WiRailCom…an extensible framework for wireless monitoring
Posted: 25 November 2014 | | No comments yet
The provision of remote condition monitoring is evolving from asset-centric, hardwired/mains powered legacy systems to generic, light-weight, ad-hoc wireless systems that promote ubiquitous monitoring…
The provision of remote condition monitoring is evolving from asset-centric, hardwired/mains powered legacy systems to generic, light-weight, ad-hoc wireless systems that promote ubiquitous monitoring. Companies, such as Senceive, recognised the opportunity and have developed market leading monitoring equipment specifically targeted at the railway sector. The WiRailCom (WIreless RAILway COndition Monitoring) project aims to extend current functionality to offer an extensible framework architecture; encompassing flexible distributed intelligence with truly wireless design achieved through energy harvesting and local power management. Richard Lewis – Technical Project Manager for WiRailCom, explains more.

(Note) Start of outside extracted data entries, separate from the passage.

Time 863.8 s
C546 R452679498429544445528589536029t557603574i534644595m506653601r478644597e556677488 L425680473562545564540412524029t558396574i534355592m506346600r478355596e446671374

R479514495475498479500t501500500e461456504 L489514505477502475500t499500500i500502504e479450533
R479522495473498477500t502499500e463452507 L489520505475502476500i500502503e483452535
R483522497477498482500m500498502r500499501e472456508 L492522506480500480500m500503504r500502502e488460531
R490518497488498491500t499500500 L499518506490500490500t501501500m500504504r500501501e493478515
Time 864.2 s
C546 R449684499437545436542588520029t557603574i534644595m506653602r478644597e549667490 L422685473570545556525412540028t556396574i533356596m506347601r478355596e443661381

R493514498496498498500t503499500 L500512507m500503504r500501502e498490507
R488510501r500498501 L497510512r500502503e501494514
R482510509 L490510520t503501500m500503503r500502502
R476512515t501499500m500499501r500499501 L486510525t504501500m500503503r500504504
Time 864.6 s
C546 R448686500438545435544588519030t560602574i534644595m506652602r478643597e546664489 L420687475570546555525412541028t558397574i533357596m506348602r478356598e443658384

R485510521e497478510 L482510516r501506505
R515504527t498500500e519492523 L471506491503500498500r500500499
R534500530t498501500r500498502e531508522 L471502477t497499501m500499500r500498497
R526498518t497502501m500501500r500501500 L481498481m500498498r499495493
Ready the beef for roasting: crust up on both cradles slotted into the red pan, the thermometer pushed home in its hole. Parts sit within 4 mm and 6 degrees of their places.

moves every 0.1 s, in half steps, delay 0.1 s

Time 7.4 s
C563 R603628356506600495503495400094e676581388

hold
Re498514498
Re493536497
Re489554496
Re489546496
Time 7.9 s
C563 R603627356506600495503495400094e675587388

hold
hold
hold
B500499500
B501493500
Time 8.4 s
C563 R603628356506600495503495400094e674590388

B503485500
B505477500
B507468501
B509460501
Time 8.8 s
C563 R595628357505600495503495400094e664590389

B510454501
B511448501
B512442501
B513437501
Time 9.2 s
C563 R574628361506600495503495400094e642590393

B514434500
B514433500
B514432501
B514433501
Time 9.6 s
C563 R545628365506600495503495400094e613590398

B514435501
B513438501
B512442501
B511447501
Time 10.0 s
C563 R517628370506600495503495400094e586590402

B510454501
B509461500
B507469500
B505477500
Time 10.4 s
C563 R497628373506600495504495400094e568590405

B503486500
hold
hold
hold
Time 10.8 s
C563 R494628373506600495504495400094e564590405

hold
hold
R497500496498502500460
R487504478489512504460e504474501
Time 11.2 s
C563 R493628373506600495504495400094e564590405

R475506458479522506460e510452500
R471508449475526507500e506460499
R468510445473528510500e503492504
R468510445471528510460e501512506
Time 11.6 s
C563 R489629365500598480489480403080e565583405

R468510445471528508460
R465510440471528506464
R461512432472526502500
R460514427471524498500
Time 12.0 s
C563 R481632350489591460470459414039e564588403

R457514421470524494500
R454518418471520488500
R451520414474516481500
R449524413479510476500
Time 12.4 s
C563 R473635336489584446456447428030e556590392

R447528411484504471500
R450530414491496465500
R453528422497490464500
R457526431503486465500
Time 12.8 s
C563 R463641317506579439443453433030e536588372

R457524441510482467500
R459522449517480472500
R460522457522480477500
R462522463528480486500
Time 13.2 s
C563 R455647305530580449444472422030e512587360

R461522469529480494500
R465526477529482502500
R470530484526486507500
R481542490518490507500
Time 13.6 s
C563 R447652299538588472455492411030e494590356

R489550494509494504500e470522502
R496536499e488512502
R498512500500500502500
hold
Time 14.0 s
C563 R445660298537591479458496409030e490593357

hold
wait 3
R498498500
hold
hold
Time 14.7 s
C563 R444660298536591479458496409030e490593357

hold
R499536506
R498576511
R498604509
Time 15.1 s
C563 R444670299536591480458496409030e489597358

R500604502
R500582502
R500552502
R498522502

Retrofitting condition monitoring systems to rolling stock and infrastructure offers a number of benefits for operators and maintainers; from fault detection and asset management to knowledge acquisition and decision support. Prior to the maturing of wireless protocols for sensor integration these opportunities were prohibited by the cost and complexity of installing power and communications cabling to support monitoring equipment. A wide array of wireless hardware, which is underpinned by open communications protocols such as IEE 802.15, offer potentially ubiquitous monitoring capability. Due to the terrain, environment and the difficulties of installing and maintaining cabling, the railway has become a focus for wireless technology uptake.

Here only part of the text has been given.